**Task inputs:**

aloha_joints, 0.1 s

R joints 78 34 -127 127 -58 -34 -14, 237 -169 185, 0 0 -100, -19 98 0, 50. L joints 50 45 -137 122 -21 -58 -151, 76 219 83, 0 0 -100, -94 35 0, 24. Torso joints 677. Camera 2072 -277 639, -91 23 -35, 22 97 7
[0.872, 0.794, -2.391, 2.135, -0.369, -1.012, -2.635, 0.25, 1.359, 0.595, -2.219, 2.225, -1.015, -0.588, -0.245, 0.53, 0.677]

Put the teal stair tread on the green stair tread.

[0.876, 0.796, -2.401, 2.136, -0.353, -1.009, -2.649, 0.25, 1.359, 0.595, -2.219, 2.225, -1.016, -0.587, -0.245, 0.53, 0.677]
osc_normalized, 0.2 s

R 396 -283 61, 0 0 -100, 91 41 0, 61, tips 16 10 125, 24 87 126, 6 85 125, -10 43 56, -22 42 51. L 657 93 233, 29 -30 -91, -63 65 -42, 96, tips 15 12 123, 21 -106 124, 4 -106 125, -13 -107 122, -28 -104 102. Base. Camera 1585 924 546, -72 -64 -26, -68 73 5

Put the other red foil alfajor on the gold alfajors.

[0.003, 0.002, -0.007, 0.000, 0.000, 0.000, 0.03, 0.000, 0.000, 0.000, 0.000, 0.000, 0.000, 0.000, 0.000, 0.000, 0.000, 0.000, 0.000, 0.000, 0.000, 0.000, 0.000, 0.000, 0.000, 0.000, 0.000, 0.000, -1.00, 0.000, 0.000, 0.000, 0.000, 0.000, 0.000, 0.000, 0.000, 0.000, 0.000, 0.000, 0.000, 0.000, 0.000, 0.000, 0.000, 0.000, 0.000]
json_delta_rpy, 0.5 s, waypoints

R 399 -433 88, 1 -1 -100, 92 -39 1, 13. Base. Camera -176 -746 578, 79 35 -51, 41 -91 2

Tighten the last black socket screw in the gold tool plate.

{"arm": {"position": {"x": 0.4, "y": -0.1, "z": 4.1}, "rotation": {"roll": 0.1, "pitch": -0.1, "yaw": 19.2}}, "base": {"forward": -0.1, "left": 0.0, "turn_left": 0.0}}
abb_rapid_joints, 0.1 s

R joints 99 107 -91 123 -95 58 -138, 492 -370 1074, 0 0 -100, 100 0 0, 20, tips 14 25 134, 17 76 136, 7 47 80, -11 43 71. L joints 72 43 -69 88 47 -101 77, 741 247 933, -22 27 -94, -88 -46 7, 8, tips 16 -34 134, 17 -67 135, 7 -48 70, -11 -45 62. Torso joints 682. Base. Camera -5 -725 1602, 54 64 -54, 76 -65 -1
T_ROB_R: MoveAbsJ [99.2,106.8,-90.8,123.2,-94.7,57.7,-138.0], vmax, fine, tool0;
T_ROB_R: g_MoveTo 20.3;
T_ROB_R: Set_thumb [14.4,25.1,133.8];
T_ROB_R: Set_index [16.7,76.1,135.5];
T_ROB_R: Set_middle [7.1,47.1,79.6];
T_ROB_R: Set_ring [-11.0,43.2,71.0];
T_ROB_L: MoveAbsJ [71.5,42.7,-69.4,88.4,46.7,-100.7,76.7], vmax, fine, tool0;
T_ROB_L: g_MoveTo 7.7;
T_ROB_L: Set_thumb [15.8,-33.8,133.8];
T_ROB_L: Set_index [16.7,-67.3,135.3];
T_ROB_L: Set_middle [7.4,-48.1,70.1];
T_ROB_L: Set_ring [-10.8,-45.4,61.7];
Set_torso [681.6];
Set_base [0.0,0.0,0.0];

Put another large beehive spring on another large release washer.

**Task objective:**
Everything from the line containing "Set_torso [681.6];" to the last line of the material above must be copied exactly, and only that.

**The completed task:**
Set_torso [681.6];
Set_base [0.0,0.0,0.0];

Put another large beehive spring on another large release washer.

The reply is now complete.